Suppose that $f(x) = \sum_{n=0}^{\infty} nx^n$. Then:
(1)
\begin{align} \quad f(x) = \sum_{n=0}^{\infty} nx^n \\ \quad \frac{f(x)}{x} = \sum_{n=0}^{\infty} nx^{n-1} \\ \quad \int \frac{f(x)}{x} \: dx = C + \sum_{n=0}^{\infty} x^n \\ \quad \int \frac{f(x)}{x} \: dx = C + \frac{1}{1 - x} \\ \quad \frac{d}{dx} \int \frac{f(x)}{x} \: dx =-\frac{1}{(1 - x)^2} \\ \quad \frac{f(x)}{x} = \frac{1}{(1 - x)^2} \\ \quad f(x) = \frac{x}{(1 - x)^2} \end{align}
Therefore $f(x) = \frac{x}{(1 - x)^2} = \sum_{n=0}^{\infty} nx^n$. This series converges for $\mid x \mid < 1$, in other words, $- 1 < x < 1$. Plugging in $x = \frac{1}{3}$ and we have that:
(2)
\begin{align} \quad f\left ( \frac{1}{3} \right ) = \frac{\frac{1}{3}}{\left ( \frac{2}{3} \right )^2} = \sum_{n=0}^{\infty} \frac{n}{3^n} \\ \quad \sum_{n=0}^{\infty} \frac{n}{3^n} = \sum_{n=1}^{\infty} \frac{n}{3^n} = \frac{3}{4} \end{align}
Example 2
Using power series, find the sum of $\sum_{n=0}^{\infty} \frac{(n+1)^2}{\pi^n}$.

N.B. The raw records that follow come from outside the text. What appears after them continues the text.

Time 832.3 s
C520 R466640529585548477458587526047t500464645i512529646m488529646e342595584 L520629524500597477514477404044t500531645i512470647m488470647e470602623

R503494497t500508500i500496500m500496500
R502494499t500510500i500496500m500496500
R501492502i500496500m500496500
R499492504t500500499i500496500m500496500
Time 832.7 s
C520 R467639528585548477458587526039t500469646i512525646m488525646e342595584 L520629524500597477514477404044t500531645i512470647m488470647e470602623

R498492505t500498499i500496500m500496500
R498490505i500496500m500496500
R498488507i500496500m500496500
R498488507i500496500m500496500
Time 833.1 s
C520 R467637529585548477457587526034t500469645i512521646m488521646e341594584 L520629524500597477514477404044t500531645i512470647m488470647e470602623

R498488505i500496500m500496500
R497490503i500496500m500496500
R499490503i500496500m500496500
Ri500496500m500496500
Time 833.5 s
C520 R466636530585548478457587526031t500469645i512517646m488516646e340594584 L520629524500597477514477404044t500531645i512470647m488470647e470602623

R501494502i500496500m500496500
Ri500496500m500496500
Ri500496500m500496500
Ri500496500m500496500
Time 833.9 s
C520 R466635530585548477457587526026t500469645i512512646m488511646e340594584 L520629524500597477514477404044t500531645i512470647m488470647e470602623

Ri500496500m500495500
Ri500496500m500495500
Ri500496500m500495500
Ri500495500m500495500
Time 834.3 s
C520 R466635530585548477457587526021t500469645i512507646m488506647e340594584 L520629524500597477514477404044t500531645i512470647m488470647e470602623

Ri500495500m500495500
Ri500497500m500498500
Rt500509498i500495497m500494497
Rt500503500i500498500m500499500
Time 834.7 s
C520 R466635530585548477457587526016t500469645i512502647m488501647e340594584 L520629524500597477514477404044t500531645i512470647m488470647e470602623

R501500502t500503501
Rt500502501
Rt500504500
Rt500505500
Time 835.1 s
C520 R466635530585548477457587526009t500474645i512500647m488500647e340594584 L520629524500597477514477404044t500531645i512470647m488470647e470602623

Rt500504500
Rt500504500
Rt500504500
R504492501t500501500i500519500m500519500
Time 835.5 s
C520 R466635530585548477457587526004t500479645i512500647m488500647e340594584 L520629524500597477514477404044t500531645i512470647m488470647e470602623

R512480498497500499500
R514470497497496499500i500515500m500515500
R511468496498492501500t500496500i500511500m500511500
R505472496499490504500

Consider the power series $\sum_{n=0}^{\infty} (n + 1)^2 x^n$. Let $f(x) = \sum_{n=0}^{\infty} (n + 1)^2 x^n$. We want to solve for $f(x)$:
(3)
\begin{align} \quad f(x) = \sum_{n=0}^{\infty} (n + 1)^2 x^n \\ \quad \int f(x) \: dx = C + \sum_{n=0}^{\infty} (n+1)x^{n+1} \\ \quad \frac{\int f(x) \: dx}{x} = \frac{C}{x} + \sum_{n=0}^{\infty} (n+1) x^n \\ \quad \int \frac{\int f(x) \: dx}{x} \: dx = D + \int \frac{C}{x} \: dx + \sum_{n=0}^{\infty} x^{n+1} \\ \quad \int \frac{\int f(x) \: dx}{x} \: dx = D + \int \frac{C}{x} \: dx + x \sum_{n=0}^{\infty} x^n \\ \quad \int \frac{\int f(x) \: dx}{x} \: dx = D + \int \frac{C}{x} \: dx + \frac{x}{1 - x} \\ \quad \frac{\int f(x) \: dx}{x} = \frac{C}{x} + \frac{(1 - x)(1) - x(-1)}{(1 - x)^2} \\ \quad \frac{\int f(x) \: dx}{x} = \frac{C}{x} + \frac{1}{(1 - x)^2} \\ \quad \int f(x) \: dx = C + \frac{x}{(1 - x)^2} \\ \quad f(x) = \frac{(1 - x)^2(1) - x(2(1 - x)(-1))}{(1 - x)^4} \\ \quad f(x) = \frac{(1 - x)^2 + 2x(1 - x)}{(1 - x)^4} \\ \quad f(x) = \frac{(1 - x) + 2x}{(1 - x)^3} \end{align}
This series converges for $\mid x \mid < 1$, that is, for $- 1 < x < 1$. Plugging in $x = \frac{1}{\pi}$ (which is a value of $x$ contained in the interval of convergence) and we get that:
(4)
\begin{align} \quad f \left ( \frac{1}{\pi} \right ) = \sum_{n=0}^{\infty} \frac{(n + 1)^2}{\pi^n} = \frac{\left (1 - \frac{1}{\pi} \right ) + \frac{2}{\pi}}{\left (1 - \frac{1}{\pi} \right )^3} \end{align}